Jaminan dari Nvidia ini bertujuan untuk membantu pengembang ChatGPT tersebut mendanai penyewaan dan pembangunan pusat data raksasa di Ohio. Proyek yang diperkirakan memiliki kapasitas 10 gigawatt ini sedang dikembangkan oleh divisi energi SoftBank Group asal Jepang. Sumber-sumber WSJ memperkirakan bahwa total biaya proyek, termasuk instalasi server, pada akhirnya dapat melampaui $500 miliar.

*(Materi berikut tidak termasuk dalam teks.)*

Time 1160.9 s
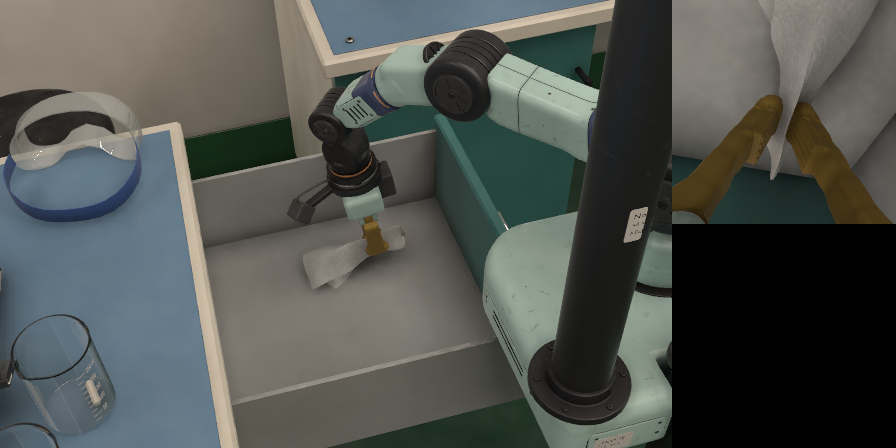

Peran Nvidia sebagai penjamin akan memungkinkan pengembang tersebut memperoleh pendanaan utang dengan syarat-syarat yang lebih menguntungkan, sekaligus memitigasi risiko bagi kreditur terkait fakta bahwa OpenAI tidak memiliki peringkat kredit korporasi layak investasi (investment-grade). Struktur kesepakatan yang diusulkan hanya mencakup biaya penyewaan dan konstruksi, tidak termasuk biaya yang terkait dengan prosesor itu sendiri.
Selain itu, laporan tersebut menyebutkan bahwa Nvidia dan OpenAI juga sedang membahas kesepakatan terpisah yang secara khusus mengatur pembelian akselerator grafis untuk pusat data baru tersebut. Nilai kontrak ini diperkirakan mencapai sekitar $350 miliar.
Tahap pertama kompleks komputasi di Ohio ini diperkirakan akan menyediakan daya sekitar 800 megawatt, dengan rencana mulai beroperasi pada tahun 2028.
Sumber-sumber WSJ menegaskan bahwa negosiasi masih berlangsung. Ketentuan akhir mengenai pendanaan dan kemitraan belum ditetapkan, yang berarti kesepakatan ini masih bisa berubah atau bahkan tidak terwujud sama sekali.